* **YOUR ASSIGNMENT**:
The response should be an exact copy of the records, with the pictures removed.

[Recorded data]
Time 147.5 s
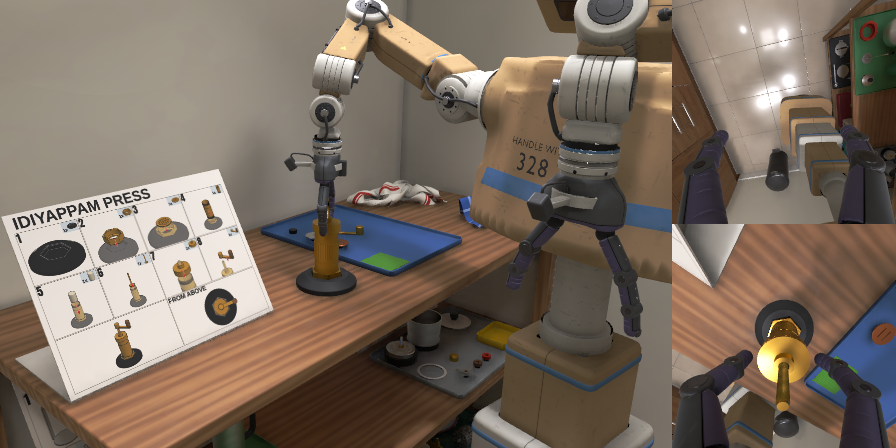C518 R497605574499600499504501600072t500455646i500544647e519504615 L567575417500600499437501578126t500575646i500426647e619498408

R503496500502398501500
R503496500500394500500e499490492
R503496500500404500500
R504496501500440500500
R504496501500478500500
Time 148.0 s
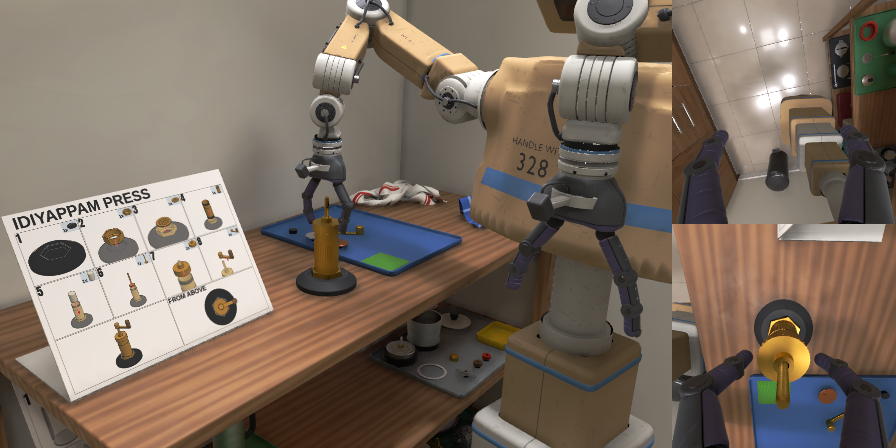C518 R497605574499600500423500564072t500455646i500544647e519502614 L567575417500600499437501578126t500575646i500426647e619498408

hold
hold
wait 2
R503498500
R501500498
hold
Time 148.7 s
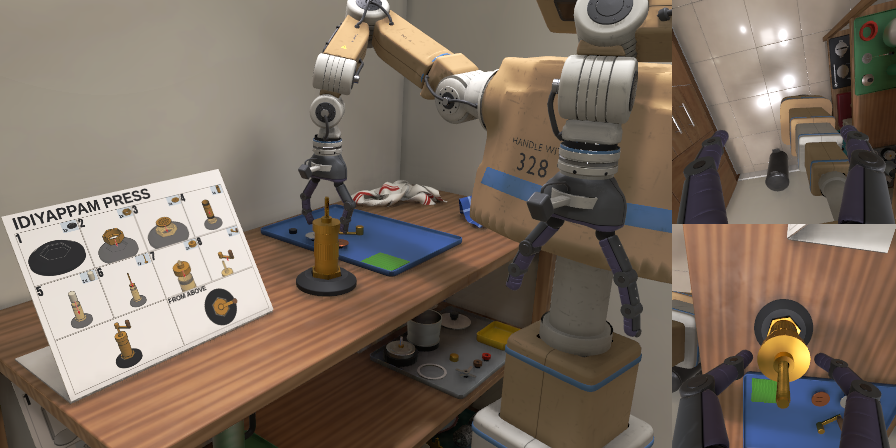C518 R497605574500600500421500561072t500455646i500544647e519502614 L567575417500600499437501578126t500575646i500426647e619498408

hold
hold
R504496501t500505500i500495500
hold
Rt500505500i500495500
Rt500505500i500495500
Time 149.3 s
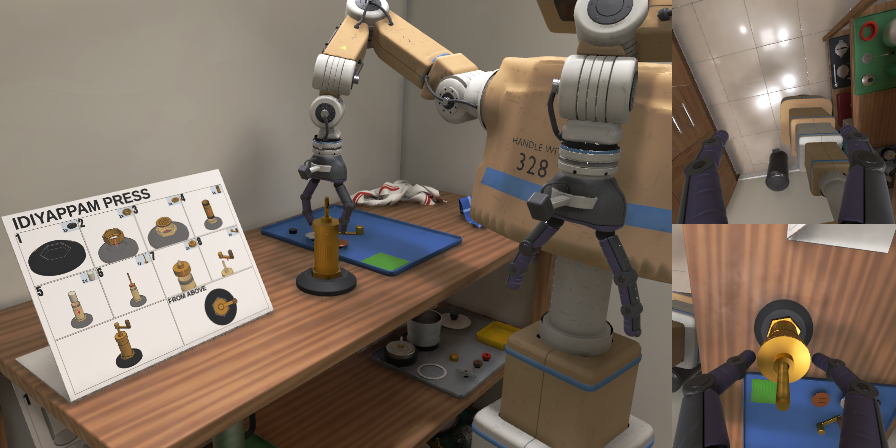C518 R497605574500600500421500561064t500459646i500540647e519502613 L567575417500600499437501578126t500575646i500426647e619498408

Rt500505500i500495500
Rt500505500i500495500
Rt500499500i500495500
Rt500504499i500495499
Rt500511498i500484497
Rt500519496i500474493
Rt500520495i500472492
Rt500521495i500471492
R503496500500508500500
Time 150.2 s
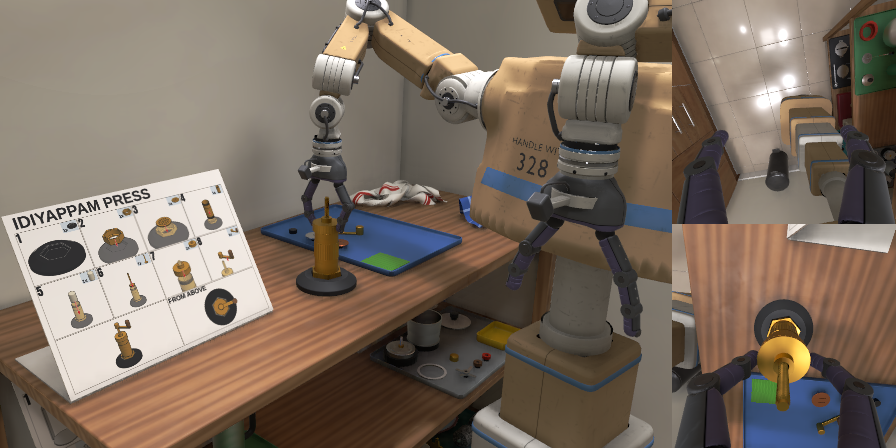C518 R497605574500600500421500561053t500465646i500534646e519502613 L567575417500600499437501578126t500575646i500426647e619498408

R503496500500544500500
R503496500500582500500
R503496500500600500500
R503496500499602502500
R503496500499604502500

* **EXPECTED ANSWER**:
Time 147.5 s
C518 R497605574499600499504501600072t500455646i500544647e519504615 L567575417500600499437501578126t500575646i500426647e619498408

R503496500502398501500
R503496500500394500500e499490492
R503496500500404500500
R504496501500440500500
R504496501500478500500
Time 148.0 s
C518 R497605574499600500423500564072t500455646i500544647e519502614 L567575417500600499437501578126t500575646i500426647e619498408

hold
hold
wait 2
R503498500
R501500498
hold
Time 148.7 s
C518 R497605574500600500421500561072t500455646i500544647e519502614 L567575417500600499437501578126t500575646i500426647e619498408

hold
hold
R504496501t500505500i500495500
hold
Rt500505500i500495500
Rt500505500i500495500
Time 149.3 s
C518 R497605574500600500421500561064t500459646i500540647e519502613 L567575417500600499437501578126t500575646i500426647e619498408

Rt500505500i500495500
Rt500505500i500495500
Rt500499500i500495500
Rt500504499i500495499
Rt500511498i500484497
Rt500519496i500474493
Rt500520495i500472492
Rt500521495i500471492
R503496500500508500500
Time 150.2 s
C518 R497605574500600500421500561053t500465646i500534646e519502613 L567575417500600499437501578126t500575646i500426647e619498408

R503496500500544500500
R503496500500582500500
R503496500500600500500
R503496500499602502500
R503496500499604502500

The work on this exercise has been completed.